The Corona pandemic as digitisation accelerator


Making the transition consistently... sounds simple, but it's not. The following article deals with how best to transfer what has been learned digitally into sustainable concepts for the future.

Minutes to read

Today, employees switch more than ever between office and home office. Working in virtual teams has long since become routine. Exhibitors and visitors carefully consider whether to participate in a trade fair in person or digitally. To minimise failures in supply chains, companies also rely on domestic production. The post-pandemic world is different than before and will continue to be challenging. What do companies need to do to be fit for the future?

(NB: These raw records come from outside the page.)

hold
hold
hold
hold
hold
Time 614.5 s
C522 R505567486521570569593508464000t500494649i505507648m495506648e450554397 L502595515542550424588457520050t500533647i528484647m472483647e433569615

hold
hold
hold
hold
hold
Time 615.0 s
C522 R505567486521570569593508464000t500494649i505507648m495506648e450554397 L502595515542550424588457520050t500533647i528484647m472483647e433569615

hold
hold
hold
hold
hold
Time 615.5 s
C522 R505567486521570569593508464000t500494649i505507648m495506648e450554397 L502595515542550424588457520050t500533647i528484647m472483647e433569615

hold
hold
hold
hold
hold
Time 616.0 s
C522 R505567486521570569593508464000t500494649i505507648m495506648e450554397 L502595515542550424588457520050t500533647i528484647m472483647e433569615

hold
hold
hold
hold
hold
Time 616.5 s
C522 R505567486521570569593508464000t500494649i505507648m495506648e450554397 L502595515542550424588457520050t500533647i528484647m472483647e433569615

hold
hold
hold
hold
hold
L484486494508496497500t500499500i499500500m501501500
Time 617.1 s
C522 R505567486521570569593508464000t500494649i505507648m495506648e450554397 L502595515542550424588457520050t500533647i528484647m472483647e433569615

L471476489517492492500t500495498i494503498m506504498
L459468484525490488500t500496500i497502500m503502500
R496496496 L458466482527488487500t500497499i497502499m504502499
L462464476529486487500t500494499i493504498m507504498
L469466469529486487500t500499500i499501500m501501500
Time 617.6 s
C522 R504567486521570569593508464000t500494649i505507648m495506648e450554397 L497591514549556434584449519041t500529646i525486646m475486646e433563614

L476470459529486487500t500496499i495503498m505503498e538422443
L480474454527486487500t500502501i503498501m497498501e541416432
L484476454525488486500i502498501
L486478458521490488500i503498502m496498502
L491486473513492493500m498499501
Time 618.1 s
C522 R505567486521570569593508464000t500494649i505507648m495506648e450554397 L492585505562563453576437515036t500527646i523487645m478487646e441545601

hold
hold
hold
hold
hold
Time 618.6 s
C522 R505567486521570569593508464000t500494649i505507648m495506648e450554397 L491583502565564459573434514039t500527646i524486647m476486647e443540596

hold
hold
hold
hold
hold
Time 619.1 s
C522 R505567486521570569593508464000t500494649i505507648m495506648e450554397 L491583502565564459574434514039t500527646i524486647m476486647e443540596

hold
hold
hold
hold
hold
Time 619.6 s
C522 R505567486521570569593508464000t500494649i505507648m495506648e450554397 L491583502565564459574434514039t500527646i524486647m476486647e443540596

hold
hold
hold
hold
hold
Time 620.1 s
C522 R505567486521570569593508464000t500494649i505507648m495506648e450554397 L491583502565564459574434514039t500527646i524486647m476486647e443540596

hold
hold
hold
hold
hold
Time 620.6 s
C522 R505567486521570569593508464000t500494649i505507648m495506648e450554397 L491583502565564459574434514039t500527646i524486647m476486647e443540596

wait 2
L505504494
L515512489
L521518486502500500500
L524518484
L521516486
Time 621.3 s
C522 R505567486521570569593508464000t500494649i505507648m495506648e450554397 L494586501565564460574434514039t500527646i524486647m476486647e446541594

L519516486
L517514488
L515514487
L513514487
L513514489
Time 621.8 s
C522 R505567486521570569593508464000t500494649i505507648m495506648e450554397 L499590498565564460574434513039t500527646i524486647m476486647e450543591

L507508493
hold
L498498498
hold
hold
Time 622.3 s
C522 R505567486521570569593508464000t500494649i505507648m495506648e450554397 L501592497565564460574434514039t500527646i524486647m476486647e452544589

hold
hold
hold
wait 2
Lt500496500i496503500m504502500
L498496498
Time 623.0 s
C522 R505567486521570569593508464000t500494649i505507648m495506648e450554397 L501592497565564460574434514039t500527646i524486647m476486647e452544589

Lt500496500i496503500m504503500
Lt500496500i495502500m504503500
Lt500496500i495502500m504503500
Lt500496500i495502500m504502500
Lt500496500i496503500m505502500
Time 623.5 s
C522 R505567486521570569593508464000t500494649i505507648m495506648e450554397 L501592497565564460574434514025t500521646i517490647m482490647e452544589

1. Shaping the transformation in a sustainable way

From a purely economic point of view, the Corona pandemic was threatening, but for many companies it was also an impetus and a necessity to look for a Plan B. Thus, a global pandemic manages what previously partly ambitious CEOs and increasingly sophisticated software and technologies failed to do: Taking digitisation seriously and finally tackling it.
Many entrepreneurs who quickly embraced the new challenges were rewarded for their courage. Manufacturers of paper handkerchiefs produced respirators, companies expanded their digital marketing and distribution channels. And restaurants secured their existence by switching to take-away food. Now it is important not to fall back into old patterns, to sustainably shape the changes that have been triggered and to cast them into sustainable business models. The companies that were prepared to reinvent themselves and make lasting changes were particularly successful during the pandemic.

2. Teams as a new organisational unit

Shake off old routines, introduce new processes: Many companies changed and made their structures more flexible within a very short time in order to be able to act and be successful in the new reality. Strict division of labour and rigid organisation in silos no longer have a place in this process. In the future, companies will not only promote the development of their organisation and its employees: Teams are becoming increasingly important as a new organisational unit and are formulating their own needs for the working world of the future.
Self-organised teams with different expertise and skills are beginning to share their knowledge and work on projects with common goals. Managers can promote this change. In the end, however, it is the people themselves who have to live the change. They make the difference. And they make the success. To achieve this, companies must not only change their structures and rethink their management style. They need to create technical and social framework conditions in which teams can freely develop their skills and potential. This is how you empower people. And this is how companies remain flexible and adaptable.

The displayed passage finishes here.